Twice-told tales

Today was about magic and legends. The legends concerned King Arthur and his knights. I have no qualifications to debate the origins of the Arthurian legend, and whether Wales or Bretagne can rightfully claim him. But it’s an interesting issue.

We saw at Chinon how Henry Plantagenet had the story rewritten to prove his claim to the English throne. But here, of course, Arthur is now a creature of Brittany, who characteristically added Lancelot and his affair with Guinevere to the mix. How French.

Today’s tour began in Paimpont, a small town deep in what was the primeval forest that is key to the legend, and the key to the tourist map of key Arthurian sites. While this may all be pure fantasy, the legend plays out along the route. We began at the Château de Comper. The story is that the fairy Viviane was born and where she brought up Lancelot, doncha know. Little of the original remains, but it is now the headquarters of the Centre Arthurien, a very busy institute, where young scholars study important skills like juggling.

We spent the next hour trying to find Merlin’s tomb, but he was eluding us today. (Bad signage also contributed.) Suffice it to say that it seems to exist. We were able to locate the Val sans Retour, a very important place in the legend. Evidently, Morgana the witch, jealous of a knight who had been unfaithful to her, cast a spell over the valley preventing anyone who had done wrong from leaving it. Only Lancelot was able to break the spell, thanks to his faithfulness to Guinevere. (Guess breaking up Arthur’s marriage just didn’t count in the French version of the story.) We hiked through the valley to the Miroir des Fées, which allowed us to make a round trip.

The Golden Tree, which is a sculpture seen at the top of this post, is rather mystical, but it has a more modern origin. A tremendous fire in 1990 ruined much of the ancient forest, but it stopped at the point the tree commemorates, at the very edge of the pond. Perhaps Morgana started using her powers for good.

The Valley is in the town of Tréhorenteuc, which has fully bought into the Arthur story for many years, as its small Church of the Grail illustrates. It would be interesting to know if the sultry woman in one of the paintings is Guinevere seducing Lancelot or Morgana exercising her wiles. Something to consider during Mass, I guess.

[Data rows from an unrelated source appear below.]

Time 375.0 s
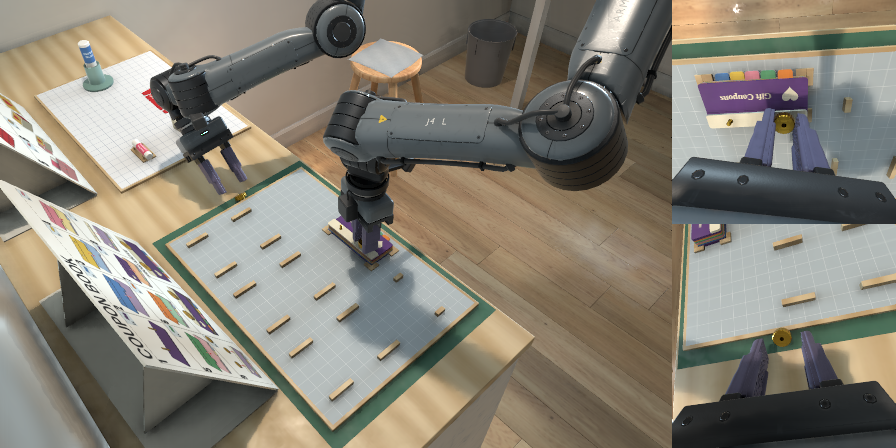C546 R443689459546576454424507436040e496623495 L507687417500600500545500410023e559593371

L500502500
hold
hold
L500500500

Our day’s journey ended at the town of Josselin, in a small hotel looking up at a château. The castle has been the home of the noble Rohan family for over 600 years. They live there still, but one can tour several rooms of their ancestral home, without a camera. Lovely, but it must be an awful lot of baggage to bear your entire life. No real point in being a modernist or a minimalist. But it and the town are lovely nonetheless. Plus, we have a castle view from our room.

4 thoughts on “Twice-told tales

  1. I think there might be a bit of a three-cornered fight over the Arthurian parentage. Cornwall is the other contender. You’ll maybe get to Tintagel later : big links there.Still, we’re all part of the Celtic brotherhood.
    When I was a kid in a Welsh village–almost back in Arthurian times-we used to get travelling salesmen from Brittany. They came on bikes, selling onions : the ‘shonny onion men’. ( I think now that the ‘shonny’ bit derived from Jean.)
    Lambert is a very common Breton name. Maybe that’s my heritage!

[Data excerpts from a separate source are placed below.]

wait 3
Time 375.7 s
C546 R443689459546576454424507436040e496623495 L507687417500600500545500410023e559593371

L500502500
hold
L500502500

    1. Wonderful how those Celts got around, and how nice to think of it as a brotherhood. I love the travelling onion salesmen image (and the fact that you are expanding your origin theory). Have to confess we had nothing that exotic in the suburbs of the U.S.

      But don’t you think a story as pervasive as Arthur’s must have some basis in fact?

      1. Yes–but only as an unnamed Brit tribal leader who later got romanced into those big, sweeping tales. He and his knights sleep on , though, waiting for the call to wake and come to our rescue in times of great danger. Methinks they must be very soundly asleep since they seem to have missed a good few opportunities. Their sleeping place is reputed to be in Caerleon…and Glastonbury…and Alderley Edge…etc etc.
        And ( off blog) you might like to hear of other exotic traders in our village : the cockle women of Penclawdd. They came, black-clad, by Wednesday train from West Wales with baskets of cockles and laverbread. ( Now there’s a delicacy waiting for you when you get to the Principality!)

        1. I guess the French were telling the truth about those knights sleeping around, then.

          Cockles? Laverbread? I am still getting over the onion story, and am only grateful that at least we had some onions in our bland cuisine. What a boring life we led. Can’t wait to hear your stories of a Welsh childhood in the last century!